Il lui lança un regard en coin en souriant, bien sur que non, c'était sans doute la seule solution qu'ils avaient. Et puis, il fallait bien en finir une bonne fois pour toute avec cette affaire, et il semblait que cette mission, bien que complexe, en soit le point d'orgue.
« Deux semaines, est-ce bien suffisant pour préparer nos troupes ?
- C'est en tout cas la limite maximum pour éviter que nos ennemis n'aient le temps de se retourner.
»
Enael avait du mal à être à son aise, elle essayait de chasser de son esprit le fait qu'elle mentait délibérément à son capitaine et à tout son équipage.
« Qui dirigera les opérations sur place ? Vous ou Hux ?
- Moi.
» souffla-t-elle. « Hux sera toujours ici pour se charger de l'opération à plus large échelle. »
Lewis resta silencieux.
« Vous vous doutez que je n'aime pas l'idée que vous vous lanciez à nouveau dans ce genre de mission après votre incident sur Jawa.
- Cela n'arrivera plus.
- J'y compte bien, puis-je vous accompagner ?
»
Spencer lui lança un regard complice. Pouvait-elle refuser à Lewis de l'accompagner pour cette mission alors qu'elle l'avait laissé en charge du Donnagher pendant tout ce temps ?
« A vous de voir si vous tolérez de reprendre les missions avec moi !
- Les missions, Madame ? Je pensais que nous allions prendre quelques vacances ...
»
Ils ne dirent plus un mot, Lewis adressa un clin d'œil à Spencer et elle lui sourit presque par automatisme.

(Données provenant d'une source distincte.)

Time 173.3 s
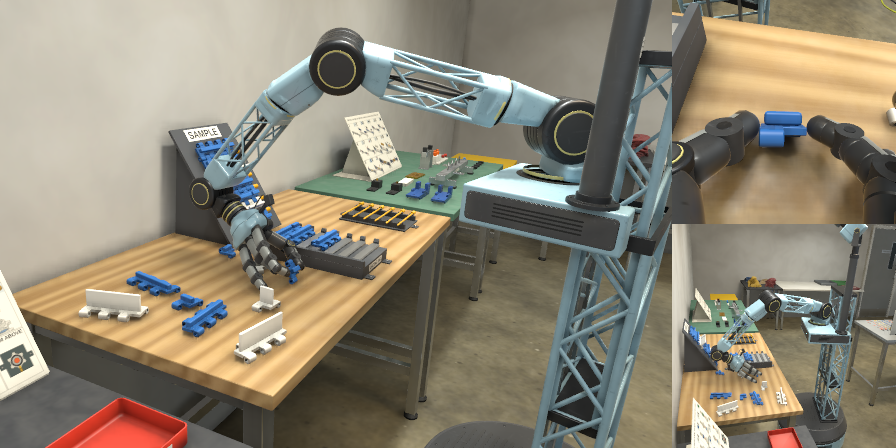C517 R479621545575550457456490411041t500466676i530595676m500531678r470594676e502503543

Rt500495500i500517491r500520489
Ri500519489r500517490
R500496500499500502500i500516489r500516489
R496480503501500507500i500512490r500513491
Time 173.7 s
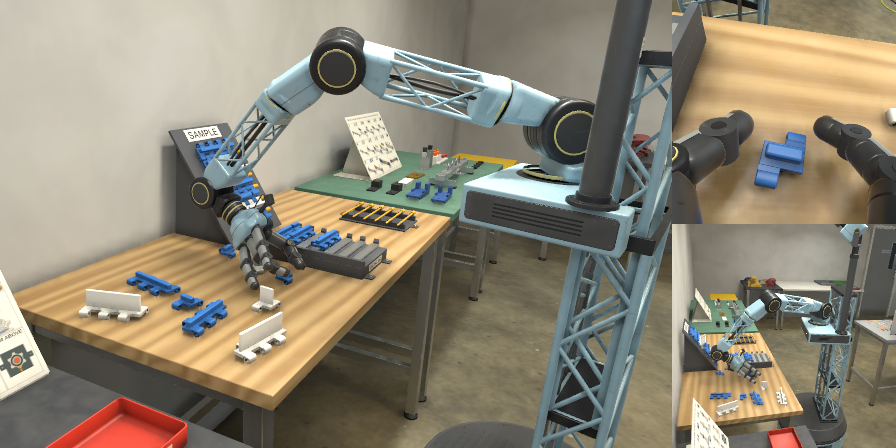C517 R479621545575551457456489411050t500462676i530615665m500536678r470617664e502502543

Elle espérait sincèrement qu'il lui pardonnerait un jour ce qu'elle faisait.

Soudain la porte s'ouvrit, la jeune femme qui entra dans la pièce semblait nerveuse, mais salua l'amirale et le capitaine docilement.
« Tout va bien Sergent ? » Spencer avait perçu une pointe de malaise et d'inquiétude sur le visage d'Everson. Quelque chose qu'elle n'avait pas spécialement l'habitude de voir chez elle, toujours si enjouée d'habitude. Lewis lui adressa un regard inquiet puis hocha la tête, comprenant ce que Spencer lui avait dit à travers son regard.
« Je vais vous laisser, il me semble que vous souhaitez parler avec l'amirale. »
Il inclina à nouveau la tête pour saluer les jeunes femmes. Spencer désigna un siège à Roberta pour qu'elle puisse s'installer.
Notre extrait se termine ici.